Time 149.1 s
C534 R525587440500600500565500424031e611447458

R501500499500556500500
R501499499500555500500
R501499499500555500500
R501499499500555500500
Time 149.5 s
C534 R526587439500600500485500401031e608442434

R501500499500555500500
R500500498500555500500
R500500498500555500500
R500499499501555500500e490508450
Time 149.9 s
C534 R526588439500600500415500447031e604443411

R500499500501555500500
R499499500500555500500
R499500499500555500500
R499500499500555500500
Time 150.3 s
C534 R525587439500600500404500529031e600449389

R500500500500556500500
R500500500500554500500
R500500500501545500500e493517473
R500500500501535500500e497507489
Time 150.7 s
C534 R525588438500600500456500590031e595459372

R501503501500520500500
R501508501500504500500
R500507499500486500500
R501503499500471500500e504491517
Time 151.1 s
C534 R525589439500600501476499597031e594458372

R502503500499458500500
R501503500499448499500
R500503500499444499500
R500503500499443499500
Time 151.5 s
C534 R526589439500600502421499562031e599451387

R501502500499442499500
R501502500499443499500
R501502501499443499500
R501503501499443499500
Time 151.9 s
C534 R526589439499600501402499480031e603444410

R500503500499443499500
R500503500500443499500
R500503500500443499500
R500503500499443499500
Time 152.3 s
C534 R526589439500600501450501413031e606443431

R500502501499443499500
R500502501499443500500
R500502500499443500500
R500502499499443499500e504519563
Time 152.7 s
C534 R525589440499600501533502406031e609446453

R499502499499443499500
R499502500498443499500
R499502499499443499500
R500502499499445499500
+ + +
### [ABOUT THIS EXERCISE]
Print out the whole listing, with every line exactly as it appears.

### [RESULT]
Time 149.1 s
C534 R525587440500600500565500424031e611447458

R501500499500556500500
R501499499500555500500
R501499499500555500500
R501499499500555500500
Time 149.5 s
C534 R526587439500600500485500401031e608442434

R501500499500555500500
R500500498500555500500
R500500498500555500500
R500499499501555500500e490508450
Time 149.9 s
C534 R526588439500600500415500447031e604443411

R500499500501555500500
R499499500500555500500
R499500499500555500500
R499500499500555500500
Time 150.3 s
C534 R525587439500600500404500529031e600449389

R500500500500556500500
R500500500500554500500
R500500500501545500500e493517473
R500500500501535500500e497507489
Time 150.7 s
C534 R525588438500600500456500590031e595459372

R501503501500520500500
R501508501500504500500
R500507499500486500500
R501503499500471500500e504491517
Time 151.1 s
C534 R525589439500600501476499597031e594458372

R502503500499458500500
R501503500499448499500
R500503500499444499500
R500503500499443499500
Time 151.5 s
C534 R526589439500600502421499562031e599451387

R501502500499442499500
R501502500499443499500
R501502501499443499500
R501503501499443499500
Time 151.9 s
C534 R526589439499600501402499480031e603444410

R500503500499443499500
R500503500500443499500
R500503500500443499500
R500503500499443499500
Time 152.3 s
C534 R526589439500600501450501413031e606443431

R500502501499443499500
R500502501499443500500
R500502500499443500500
R500502499499443499500e504519563
Time 152.7 s
C534 R525589440499600501533502406031e609446453

R499502499499443499500
R499502500498443499500
R499502499499443499500
R500502499499445499500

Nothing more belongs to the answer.